Imagine living your life in isolation, feeling like everything and everyone around you are trying to inflict harm on you.
Doesn’t sound like a good life, does it?
While all of this may sound like a very paranoid way of living for us, there are actual people living like that because of a disorder called schizotypal personality disorder.
Many people confuse this disorder with schizophrenia. However, both of these are different to each other.
Schizotypal Personality disorder, like any other personality disorder, is a chronic mental illness.
People suffering with this disorder experience strange patterns of thinking and behaving.
As a result, they struggle to form close relationships with others.
Living with schizotypal personality disorder is a constant struggle.
They usually don’t understand how any type of relationships work.
It is really hard for them to make sense of how their way of behaving impacts other people around them.
They tend to misunderstand other’s motivations and develop a general mistrust over everyone.
These problems ultimately lead to severe anxiety and make them unable to respond appropriately to social cues.
Schizotypal personality disorder affected approximately 3% of the general population.
Also it is found to be more common in males than female.
This disorder is typically diagnosed in early adulthood and is likely to endure throughout the lifetime.
However with proper treatment and therapy there are chances that the symptoms may improve.
While the main cause behind the schizotypal personality disorder is unknown, there are high chances that the change in the way the brain functions, genetics, environmental influences and learnt behavior plays a vital role behind its cause.
A person having any of his family members suffering from schizophrenia are at higher risk of suffering this disorder than those who don’t have any.
Evidences also suggest that parenting styles, early separation, trauma/maltreatment history especially early childhood neglect might result in development of schizotypal traits.
Over time, children usually learn to interpret social cues and respond appropriately but for unknown reasons this process does not seem to work well for children suffering with this disorder.
Usually schizotypal personality disorder also co-occurs with major depressive disorder, dysthymia and generalized social phobia.
Other personality disorders that co-occur most often with schizotypal personality disorder are schizoid, paranoid, avoidant and borderline.
As mentioned earlier schizotypal personality disorder is usually diagnosed early in adulthood.
If your doctor suspects that you have this disorder, they’ll start by giving you a physical examination to check for physical conditions that could possibly be the cause your symptoms.
They might also ask about the symptoms that you might have been experiencing and whether any other of your family members have personality disorders.
So it will be wise to take a friend or family with you who can answer about your behavioral changes and the medical history of your family.
Then, If the doctor does not find any physical reason for the symptoms, he or she might refer you to a psychiatrist or psychologist or health care professionals who are specially trained to diagnose and treat mental illnesses.
Psychiatrists and psychologists will use specially designed interview and assessment tools to evaluate whether you have a personality disorder or not.
The treatment for Schizotypal Personality Disorder involves a combination of psychotherapy and medication.
Till now, there is very little research done about the use of psychotherapy with Schizotypal Personality Disorder patients.

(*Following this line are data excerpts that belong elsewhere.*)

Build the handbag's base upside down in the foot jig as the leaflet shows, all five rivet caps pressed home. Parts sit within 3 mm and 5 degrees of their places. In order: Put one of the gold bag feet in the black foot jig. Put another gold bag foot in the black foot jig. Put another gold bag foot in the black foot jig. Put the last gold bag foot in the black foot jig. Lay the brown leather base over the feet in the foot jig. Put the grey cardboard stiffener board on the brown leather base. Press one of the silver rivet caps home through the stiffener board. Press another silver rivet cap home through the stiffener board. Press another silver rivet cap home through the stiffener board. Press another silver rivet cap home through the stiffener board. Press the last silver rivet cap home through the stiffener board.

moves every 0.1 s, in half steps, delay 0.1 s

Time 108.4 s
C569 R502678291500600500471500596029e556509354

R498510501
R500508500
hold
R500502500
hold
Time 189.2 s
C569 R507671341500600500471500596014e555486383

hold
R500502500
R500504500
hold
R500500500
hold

Psychotherapy includes psycho-education about social skills as well as cognitive-behavioral techniques that can help patients identify and challenge negative or distorted patterns of thinking.

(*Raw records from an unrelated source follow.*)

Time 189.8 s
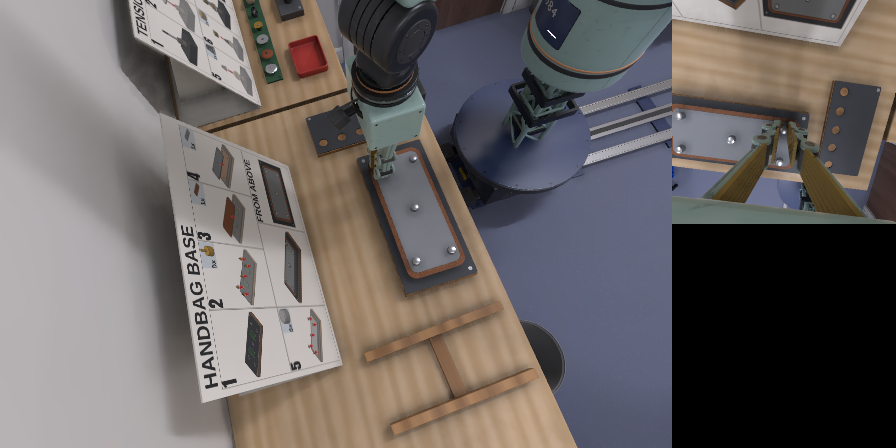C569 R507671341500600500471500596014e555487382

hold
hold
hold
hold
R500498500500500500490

Family therapy might also help educate family members about the disorder, improve communication, and address patterns which increase anxiety for the individual and comparatively help them live an easier life.
Currently, Food and Drug Administration haven’t approved any medications for the treatment of schizotypal personality disorder.

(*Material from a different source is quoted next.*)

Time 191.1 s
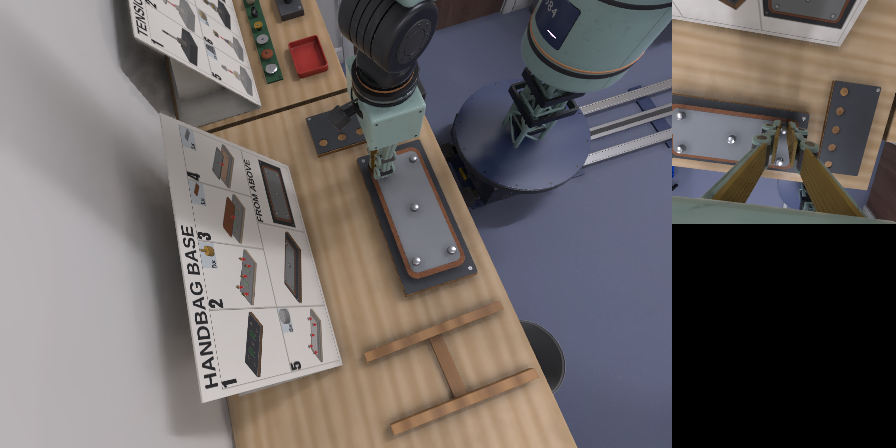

However, doctors may prescribe antipsychotic medications, antidepressants, mood stabilizers, or anti-anxiety medications to help with symptoms.
Stimulants often used to treat attention problems can also sometimes be found useful in patients suffering with this disorder.
Treatment may also include addressing some of the complications of the disorder, which includes increased anxiety, substance abuse, and suicidal thoughts and behaviors.
Overall, symptoms tend to improve when people with schizotypal personality disorder begin to build stronger relationships and a sense of self-efficacy at school, work, or in other interests.
Life for the patients of schizotypal personality disorder is very difficult at its own but with proper treatment and support of family, living shall become a little more easy for them.